The discussion will draw upon Peter Berger's analysis of the functioning of "plausibility structures" in the sociology of knowledge systems, and the mechanisms by which different sources of knowledge and information are accorded "differential plausibility", with "deviant" views marginalized or excluded. "The threat to the social definitions of reality" writes Berger, with Thomas Luckmann, is neutralized by "assigning an inferior ontological status, and thereby a not-to-be-taken seriously cognitive status, to all definitions existing outside the symbolic universe" (Berger & Luckmann 1966, 133). One panelist will address the prejudicial dichotomizing which casts Western religious practice within a reified "rationalist" discourse, opposed to Hindu beliefs and practices which it characterizes as "superstitious".
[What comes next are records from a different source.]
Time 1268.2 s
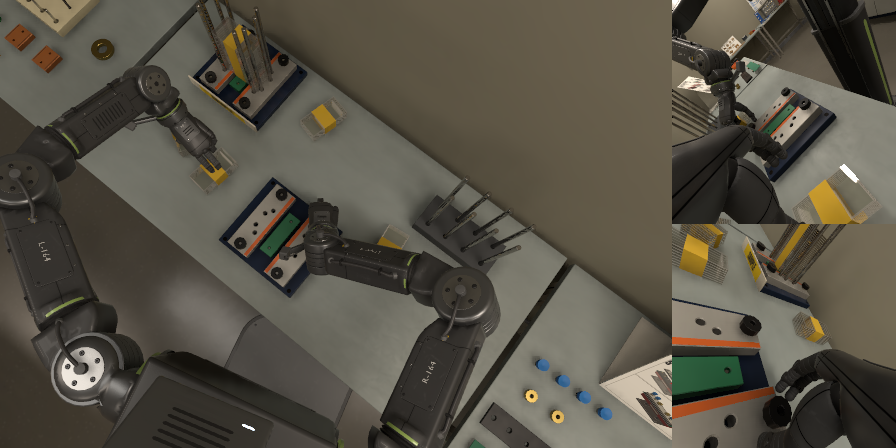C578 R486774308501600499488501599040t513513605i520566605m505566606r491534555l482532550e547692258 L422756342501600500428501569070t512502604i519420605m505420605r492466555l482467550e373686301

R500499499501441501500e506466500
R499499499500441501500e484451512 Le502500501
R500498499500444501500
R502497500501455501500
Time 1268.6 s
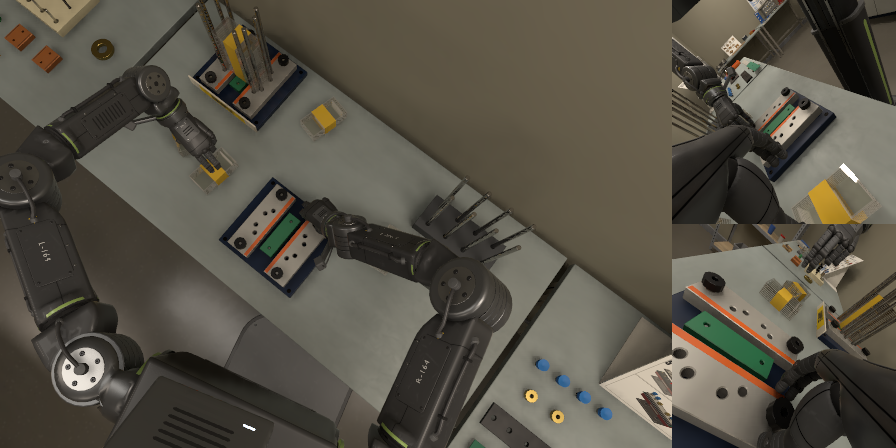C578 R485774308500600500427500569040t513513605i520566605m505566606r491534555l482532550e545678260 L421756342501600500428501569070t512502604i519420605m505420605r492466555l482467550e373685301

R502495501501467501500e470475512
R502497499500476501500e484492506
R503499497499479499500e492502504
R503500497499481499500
Isherwood was inclined less to approach ideas as abstract principles and more as they were embodied in particular people. In Swami Prabhavananda, an exponent of the Ramakrishna Vedanta tradition, Isherwood found a life-long guide, and the narrative of his spiritual journey is the history of a relationship that deepened over forty years. That bond, and the non-dualist elements of Advaita Vedanta that made it a hospitable environment for a former atheist and all-round dissident to explore his spirituality, will be another focus of this discussion.